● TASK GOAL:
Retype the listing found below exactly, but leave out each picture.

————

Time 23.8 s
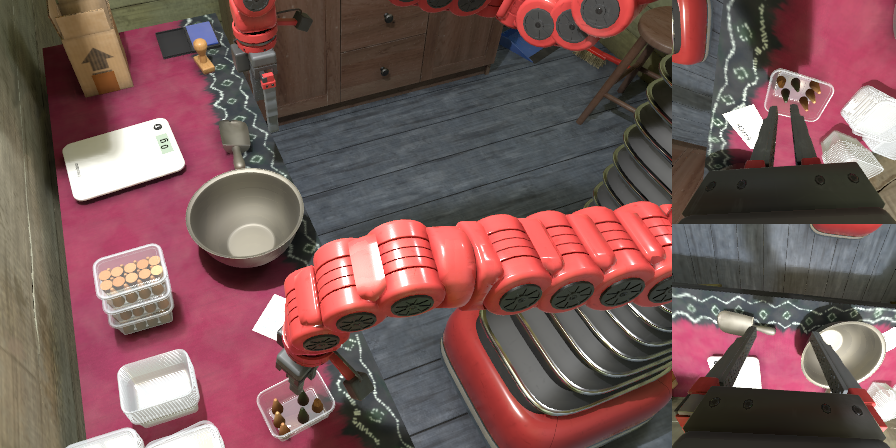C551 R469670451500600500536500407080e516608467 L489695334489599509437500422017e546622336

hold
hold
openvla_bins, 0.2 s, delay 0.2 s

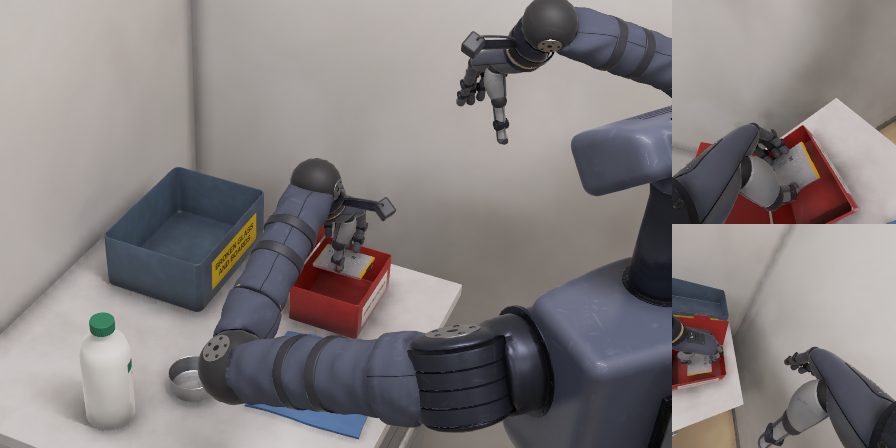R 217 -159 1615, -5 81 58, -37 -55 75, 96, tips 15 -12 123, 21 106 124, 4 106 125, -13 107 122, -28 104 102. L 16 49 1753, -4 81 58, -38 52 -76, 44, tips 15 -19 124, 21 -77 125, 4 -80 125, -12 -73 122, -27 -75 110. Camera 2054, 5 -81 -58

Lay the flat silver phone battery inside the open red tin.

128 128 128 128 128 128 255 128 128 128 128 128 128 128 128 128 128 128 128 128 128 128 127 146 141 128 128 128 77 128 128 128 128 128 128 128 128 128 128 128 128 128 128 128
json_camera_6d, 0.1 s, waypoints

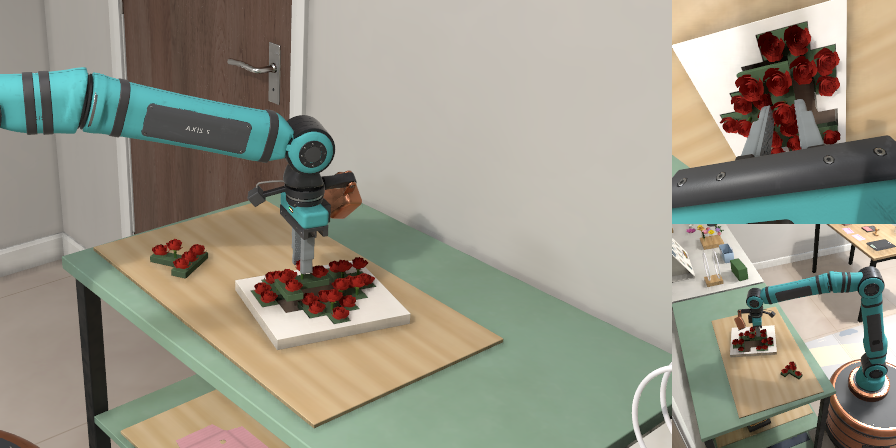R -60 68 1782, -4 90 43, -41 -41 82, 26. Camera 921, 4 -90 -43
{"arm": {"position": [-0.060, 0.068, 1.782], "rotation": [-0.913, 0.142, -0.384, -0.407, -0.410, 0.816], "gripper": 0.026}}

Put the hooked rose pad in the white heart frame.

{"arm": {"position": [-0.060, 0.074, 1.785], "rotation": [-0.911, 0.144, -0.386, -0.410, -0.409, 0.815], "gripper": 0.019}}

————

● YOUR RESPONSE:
Time 23.8 s
C551 R469670451500600500536500407080e516608467 L489695334489599509437500422017e546622336

hold
hold
openvla_bins, 0.2 s, delay 0.2 s

R 217 -159 1615, -5 81 58, -37 -55 75, 96, tips 15 -12 123, 21 106 124, 4 106 125, -13 107 122, -28 104 102. L 16 49 1753, -4 81 58, -38 52 -76, 44, tips 15 -19 124, 21 -77 125, 4 -80 125, -12 -73 122, -27 -75 110. Camera 2054, 5 -81 -58

Lay the flat silver phone battery inside the open red tin.

128 128 128 128 128 128 255 128 128 128 128 128 128 128 128 128 128 128 128 128 128 128 127 146 141 128 128 128 77 128 128 128 128 128 128 128 128 128 128 128 128 128 128 128
json_camera_6d, 0.1 s, waypoints

R -60 68 1782, -4 90 43, -41 -41 82, 26. Camera 921, 4 -90 -43
{"arm": {"position": [-0.060, 0.068, 1.782], "rotation": [-0.913, 0.142, -0.384, -0.407, -0.410, 0.816], "gripper": 0.026}}

Put the hooked rose pad in the white heart frame.

{"arm": {"position": [-0.060, 0.074, 1.785], "rotation": [-0.911, 0.144, -0.386, -0.410, -0.409, 0.815], "gripper": 0.019}}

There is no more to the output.